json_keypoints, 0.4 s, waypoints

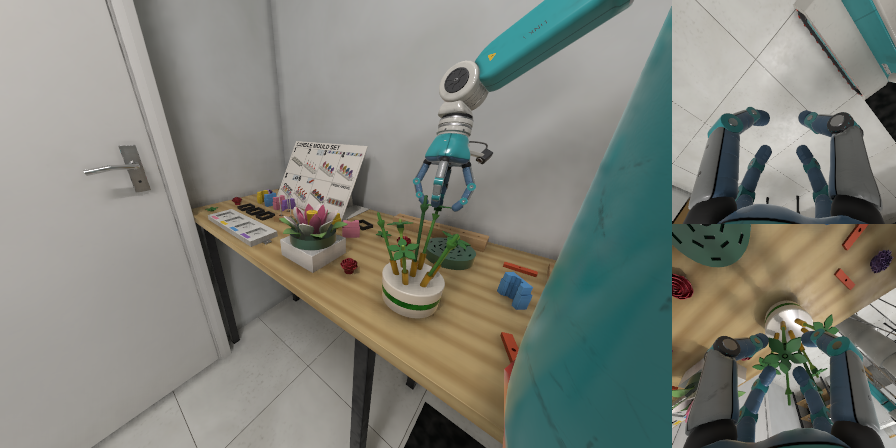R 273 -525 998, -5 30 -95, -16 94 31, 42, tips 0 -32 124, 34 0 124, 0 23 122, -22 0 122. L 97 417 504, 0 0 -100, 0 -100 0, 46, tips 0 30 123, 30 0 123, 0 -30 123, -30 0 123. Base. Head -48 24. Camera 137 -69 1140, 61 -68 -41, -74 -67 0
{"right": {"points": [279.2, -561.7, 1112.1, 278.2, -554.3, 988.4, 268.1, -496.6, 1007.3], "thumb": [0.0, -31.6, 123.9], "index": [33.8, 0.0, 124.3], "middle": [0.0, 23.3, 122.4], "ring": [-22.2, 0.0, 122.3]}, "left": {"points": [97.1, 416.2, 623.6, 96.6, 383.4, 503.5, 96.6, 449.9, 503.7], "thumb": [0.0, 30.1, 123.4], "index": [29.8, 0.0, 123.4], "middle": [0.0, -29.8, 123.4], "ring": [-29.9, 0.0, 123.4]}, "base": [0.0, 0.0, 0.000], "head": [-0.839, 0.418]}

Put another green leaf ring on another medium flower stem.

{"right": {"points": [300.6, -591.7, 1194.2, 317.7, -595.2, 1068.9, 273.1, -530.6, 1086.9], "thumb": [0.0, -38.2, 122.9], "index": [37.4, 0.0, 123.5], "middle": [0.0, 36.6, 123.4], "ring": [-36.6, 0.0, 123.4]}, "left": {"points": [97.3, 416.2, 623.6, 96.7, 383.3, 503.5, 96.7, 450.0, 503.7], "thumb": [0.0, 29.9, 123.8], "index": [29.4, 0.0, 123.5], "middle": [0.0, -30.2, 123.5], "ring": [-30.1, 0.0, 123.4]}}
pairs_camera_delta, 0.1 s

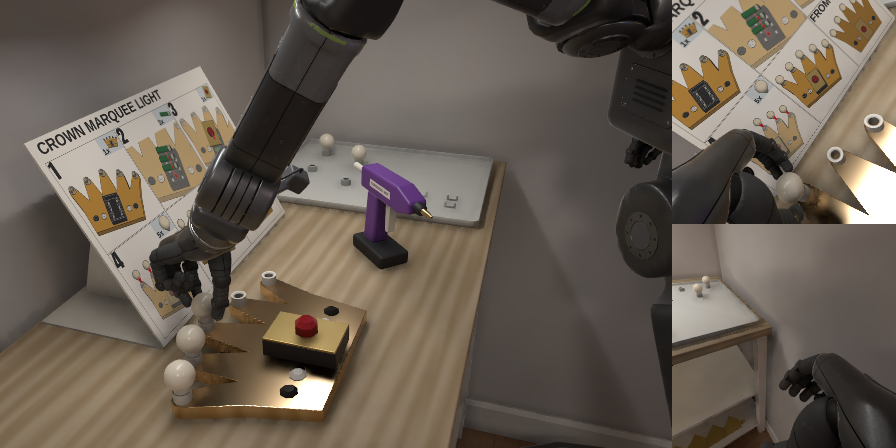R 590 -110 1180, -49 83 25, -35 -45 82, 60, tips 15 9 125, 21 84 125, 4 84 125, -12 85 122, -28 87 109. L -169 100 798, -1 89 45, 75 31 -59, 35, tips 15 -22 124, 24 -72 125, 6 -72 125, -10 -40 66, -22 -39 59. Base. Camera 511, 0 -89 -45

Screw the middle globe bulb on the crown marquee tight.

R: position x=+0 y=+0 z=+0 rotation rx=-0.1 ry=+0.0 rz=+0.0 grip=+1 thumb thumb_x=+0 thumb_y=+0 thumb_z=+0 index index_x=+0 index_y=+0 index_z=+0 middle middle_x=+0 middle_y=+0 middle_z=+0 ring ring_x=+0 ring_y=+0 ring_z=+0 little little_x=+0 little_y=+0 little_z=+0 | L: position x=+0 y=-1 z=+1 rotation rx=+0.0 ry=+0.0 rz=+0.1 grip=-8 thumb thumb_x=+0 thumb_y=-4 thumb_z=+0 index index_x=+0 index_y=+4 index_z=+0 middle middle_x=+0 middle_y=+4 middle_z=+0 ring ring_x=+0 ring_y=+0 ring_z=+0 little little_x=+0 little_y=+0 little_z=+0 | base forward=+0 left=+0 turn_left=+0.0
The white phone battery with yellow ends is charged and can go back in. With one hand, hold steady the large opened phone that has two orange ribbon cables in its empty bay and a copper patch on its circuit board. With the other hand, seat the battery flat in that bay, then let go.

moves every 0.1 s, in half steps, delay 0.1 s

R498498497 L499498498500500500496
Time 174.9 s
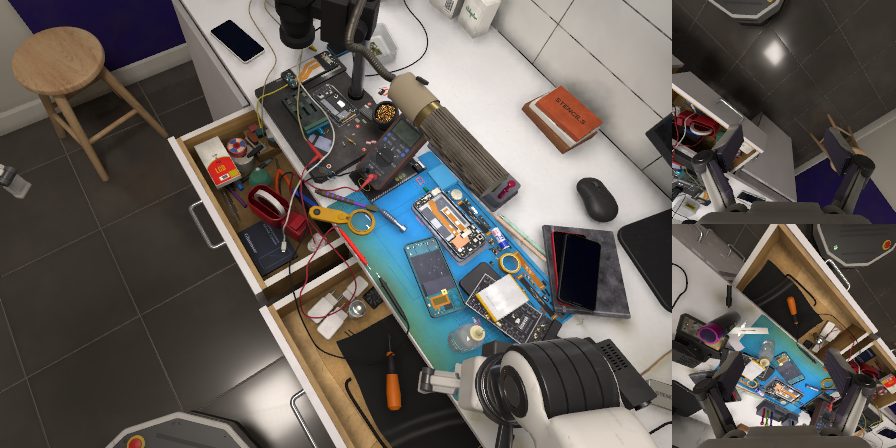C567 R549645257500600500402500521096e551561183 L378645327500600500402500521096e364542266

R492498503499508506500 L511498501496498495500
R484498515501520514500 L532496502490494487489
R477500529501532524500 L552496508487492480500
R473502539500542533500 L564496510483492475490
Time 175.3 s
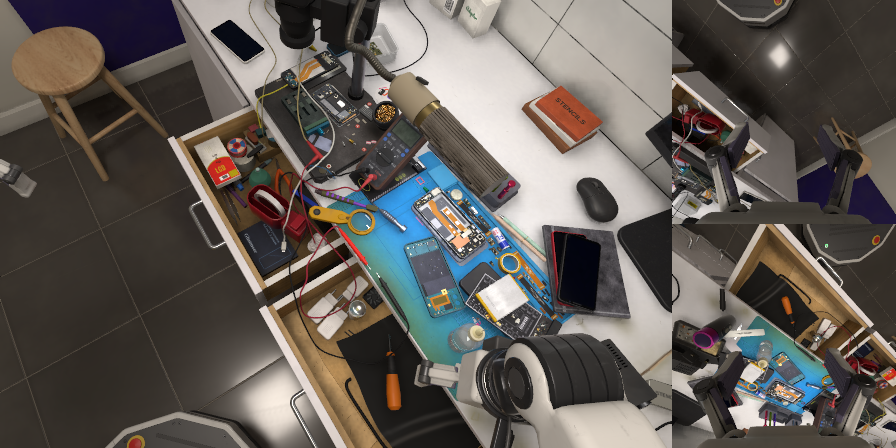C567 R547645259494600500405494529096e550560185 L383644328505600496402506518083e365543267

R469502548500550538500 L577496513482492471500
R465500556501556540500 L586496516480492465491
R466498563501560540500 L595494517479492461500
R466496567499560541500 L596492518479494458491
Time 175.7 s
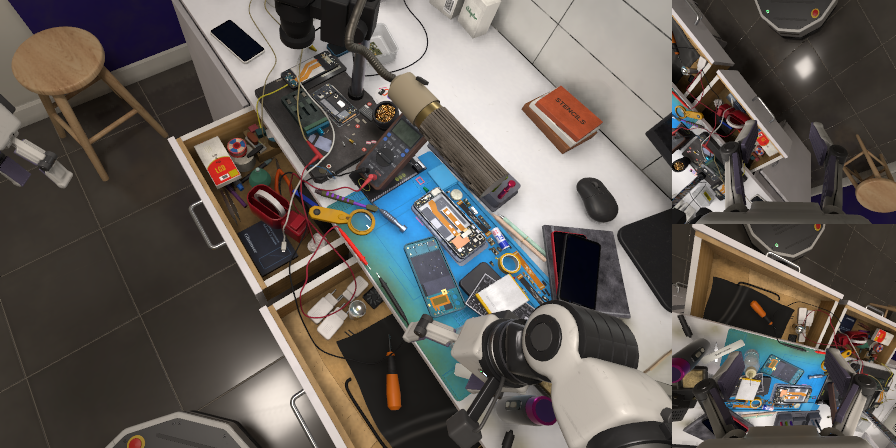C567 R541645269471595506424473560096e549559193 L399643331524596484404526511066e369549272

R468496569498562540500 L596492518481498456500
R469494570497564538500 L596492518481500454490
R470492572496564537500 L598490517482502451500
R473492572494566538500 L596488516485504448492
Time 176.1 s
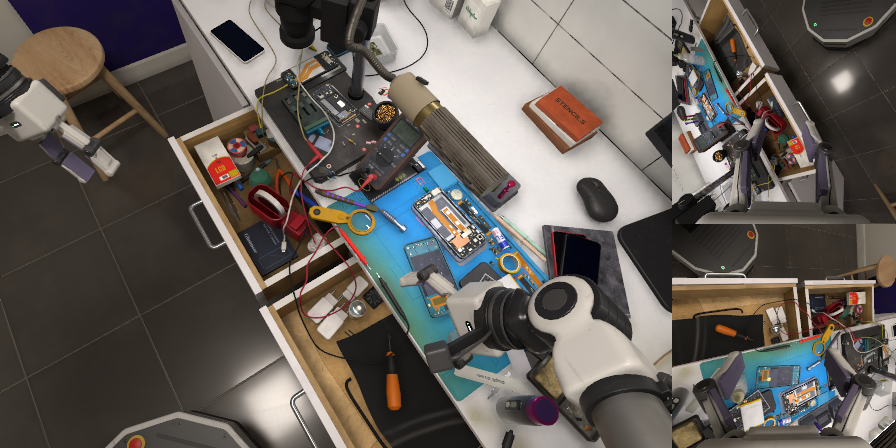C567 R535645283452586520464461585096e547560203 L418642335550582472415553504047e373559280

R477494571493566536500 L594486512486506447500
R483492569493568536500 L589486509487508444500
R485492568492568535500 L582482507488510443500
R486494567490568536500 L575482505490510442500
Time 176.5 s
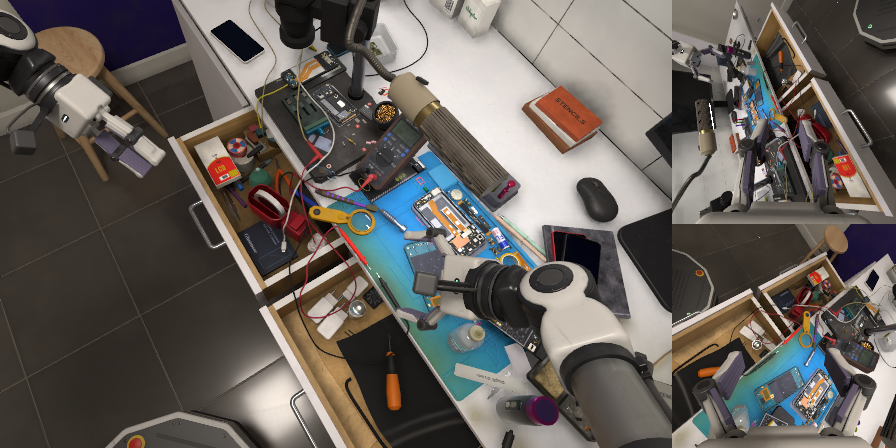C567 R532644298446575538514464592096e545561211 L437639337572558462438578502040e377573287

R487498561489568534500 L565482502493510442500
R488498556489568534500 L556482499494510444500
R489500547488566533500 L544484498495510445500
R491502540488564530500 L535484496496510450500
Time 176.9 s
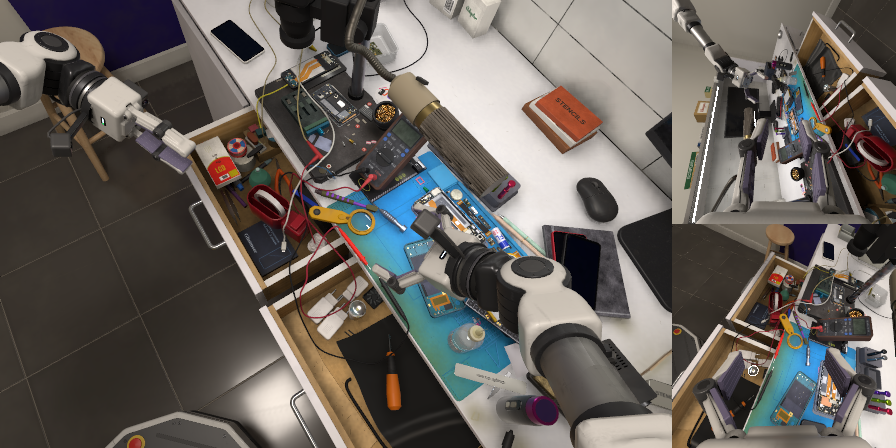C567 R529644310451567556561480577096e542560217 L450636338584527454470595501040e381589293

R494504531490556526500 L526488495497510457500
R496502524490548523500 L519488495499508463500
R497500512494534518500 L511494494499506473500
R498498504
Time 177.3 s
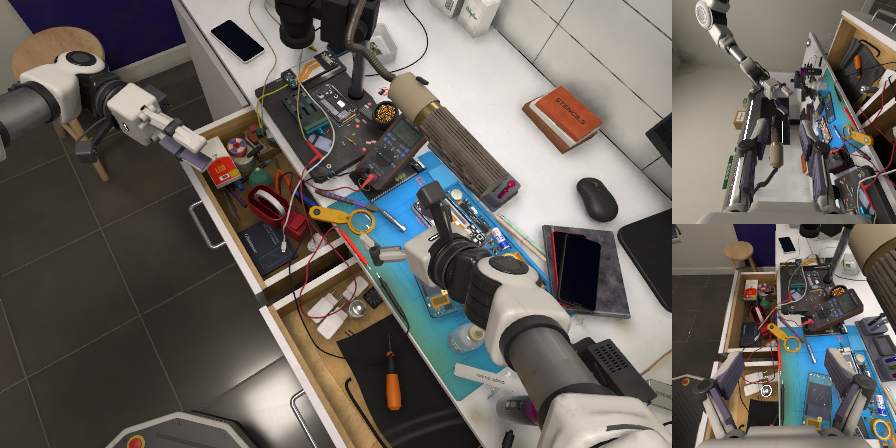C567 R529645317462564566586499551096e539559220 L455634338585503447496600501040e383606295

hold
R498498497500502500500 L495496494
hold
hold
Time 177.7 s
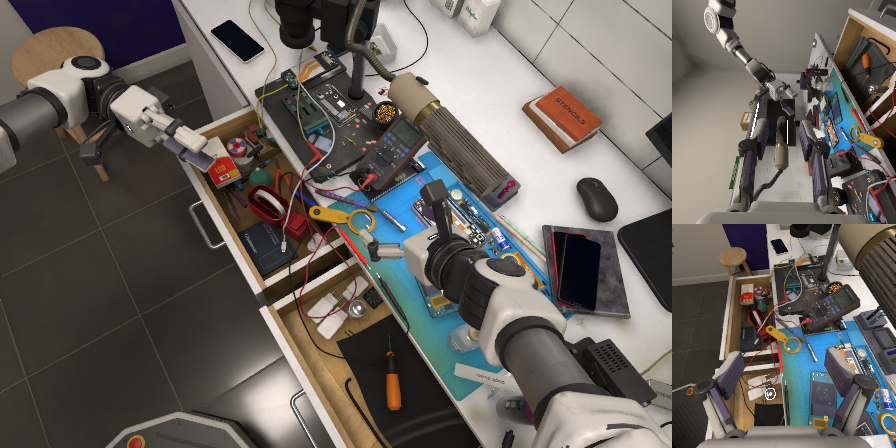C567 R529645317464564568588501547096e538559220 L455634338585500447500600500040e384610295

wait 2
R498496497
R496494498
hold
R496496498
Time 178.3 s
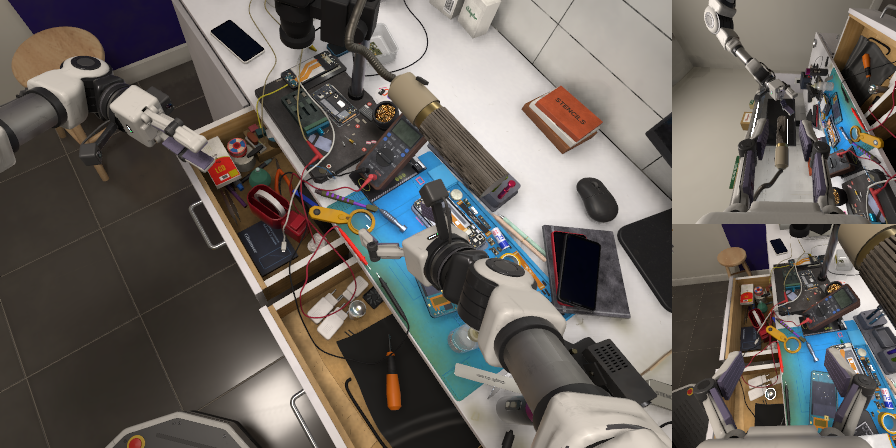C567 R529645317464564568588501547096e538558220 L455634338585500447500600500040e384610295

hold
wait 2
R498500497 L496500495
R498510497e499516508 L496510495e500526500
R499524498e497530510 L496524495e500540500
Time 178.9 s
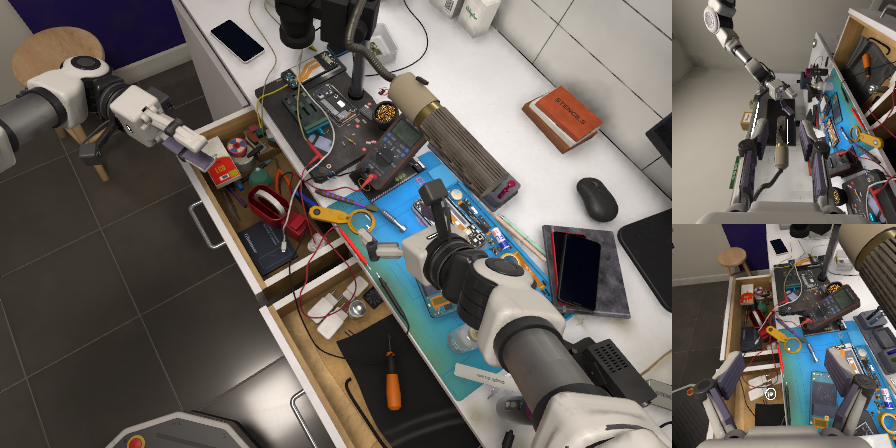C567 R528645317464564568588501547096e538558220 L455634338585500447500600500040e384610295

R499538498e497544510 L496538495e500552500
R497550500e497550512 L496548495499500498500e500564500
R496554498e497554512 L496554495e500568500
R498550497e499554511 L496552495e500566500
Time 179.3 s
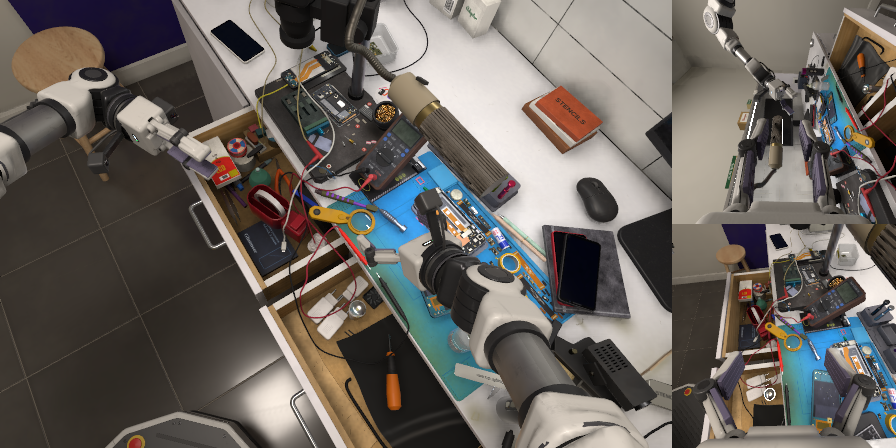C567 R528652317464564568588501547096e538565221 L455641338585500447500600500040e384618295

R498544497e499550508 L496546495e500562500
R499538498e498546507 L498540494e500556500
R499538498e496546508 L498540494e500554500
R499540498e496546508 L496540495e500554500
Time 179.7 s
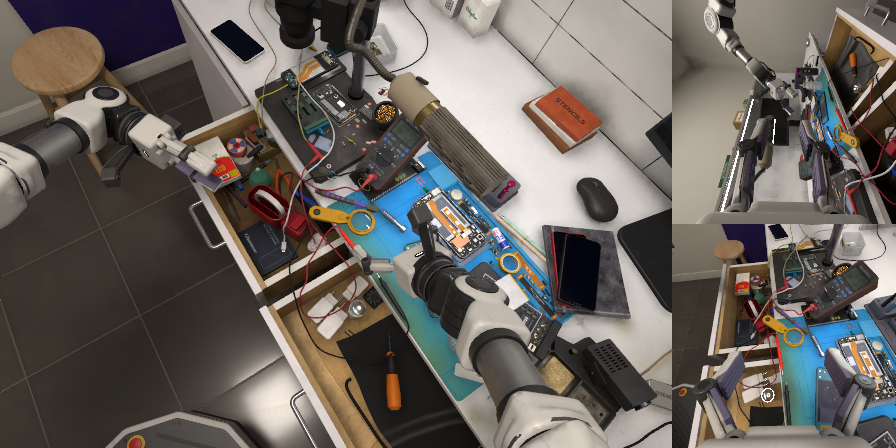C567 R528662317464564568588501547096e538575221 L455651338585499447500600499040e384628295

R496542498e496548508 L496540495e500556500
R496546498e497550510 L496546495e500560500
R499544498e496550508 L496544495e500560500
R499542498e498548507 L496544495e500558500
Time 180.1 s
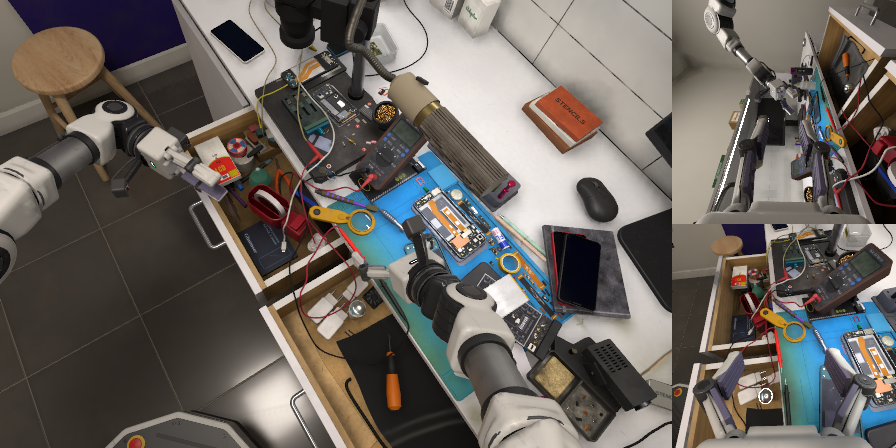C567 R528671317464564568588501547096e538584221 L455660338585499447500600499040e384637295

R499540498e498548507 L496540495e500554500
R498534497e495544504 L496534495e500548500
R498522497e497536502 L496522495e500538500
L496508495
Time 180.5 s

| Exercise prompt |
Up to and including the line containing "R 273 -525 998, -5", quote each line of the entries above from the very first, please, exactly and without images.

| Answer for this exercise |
json_keypoints, 0.4 s, waypoints

R 273 -525 998, -5 30 -95, -16 94 31, 42, tips 0 -32 124, 34 0 124, 0 23 122, -22 0 122. L 97 417 504, 0 0 -100, 0 -100 0, 46, tips 0 30 123, 30 0 123, 0 -30 123, -30 0 123. Base. Head -48 24. Camera 137 -69 1140, 61 -68 -41, -74 -67 0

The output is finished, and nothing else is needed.